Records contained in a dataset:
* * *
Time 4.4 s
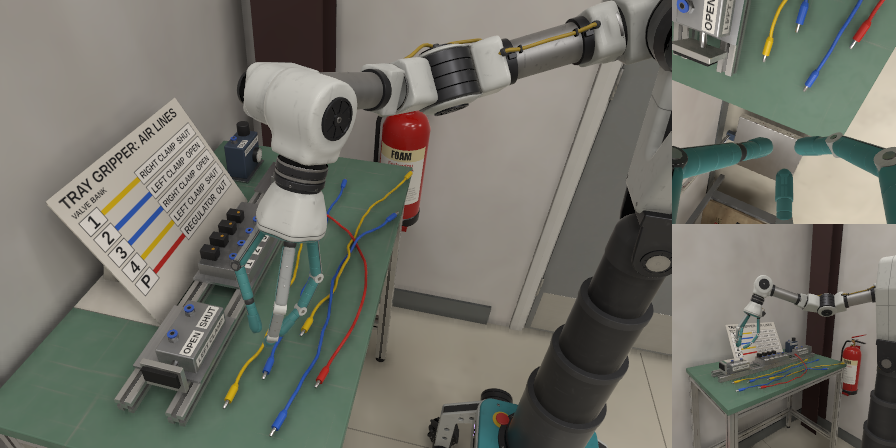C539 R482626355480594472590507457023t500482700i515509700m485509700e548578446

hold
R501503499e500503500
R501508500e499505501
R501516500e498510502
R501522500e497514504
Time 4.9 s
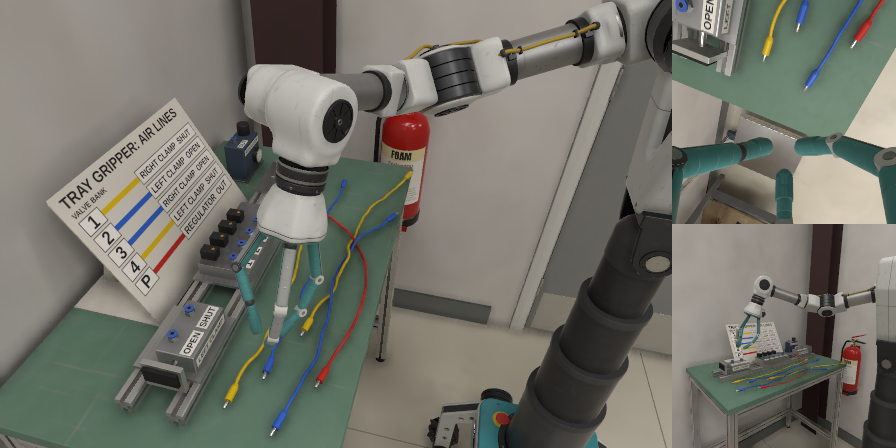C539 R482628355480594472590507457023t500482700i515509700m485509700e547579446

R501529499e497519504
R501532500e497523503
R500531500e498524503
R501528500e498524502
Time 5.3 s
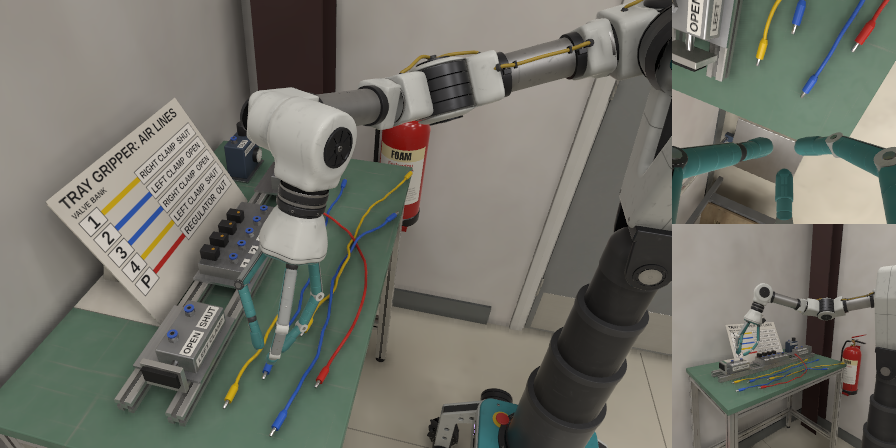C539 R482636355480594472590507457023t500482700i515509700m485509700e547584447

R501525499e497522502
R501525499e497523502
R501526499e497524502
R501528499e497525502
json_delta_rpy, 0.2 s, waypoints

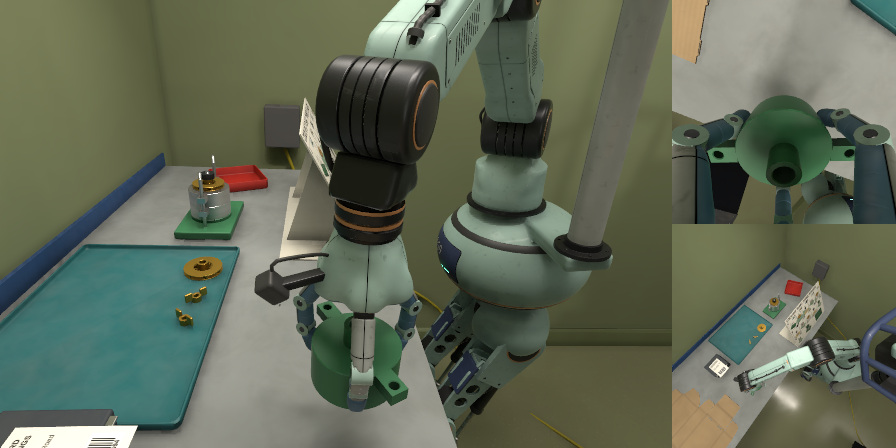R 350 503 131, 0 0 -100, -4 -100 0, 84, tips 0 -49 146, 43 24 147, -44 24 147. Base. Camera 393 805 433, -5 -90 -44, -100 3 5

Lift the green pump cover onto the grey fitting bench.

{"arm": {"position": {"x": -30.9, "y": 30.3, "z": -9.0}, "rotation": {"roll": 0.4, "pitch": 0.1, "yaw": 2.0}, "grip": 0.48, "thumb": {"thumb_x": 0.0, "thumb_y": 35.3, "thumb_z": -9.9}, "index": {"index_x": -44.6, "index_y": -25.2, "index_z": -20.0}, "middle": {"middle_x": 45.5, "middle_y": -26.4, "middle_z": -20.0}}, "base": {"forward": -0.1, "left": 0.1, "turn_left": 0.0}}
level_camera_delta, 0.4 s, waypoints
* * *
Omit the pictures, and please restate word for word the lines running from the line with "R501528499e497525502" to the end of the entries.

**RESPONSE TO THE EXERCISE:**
R501528499e497525502
json_delta_rpy, 0.2 s, waypoints

R 350 503 131, 0 0 -100, -4 -100 0, 84, tips 0 -49 146, 43 24 147, -44 24 147. Base. Camera 393 805 433, -5 -90 -44, -100 3 5

Lift the green pump cover onto the grey fitting bench.

{"arm": {"position": {"x": -30.9, "y": 30.3, "z": -9.0}, "rotation": {"roll": 0.4, "pitch": 0.1, "yaw": 2.0}, "grip": 0.48, "thumb": {"thumb_x": 0.0, "thumb_y": 35.3, "thumb_z": -9.9}, "index": {"index_x": -44.6, "index_y": -25.2, "index_z": -20.0}, "middle": {"middle_x": 45.5, "middle_y": -26.4, "middle_z": -20.0}}, "base": {"forward": -0.1, "left": 0.1, "turn_left": 0.0}}
level_camera_delta, 0.4 s, waypoints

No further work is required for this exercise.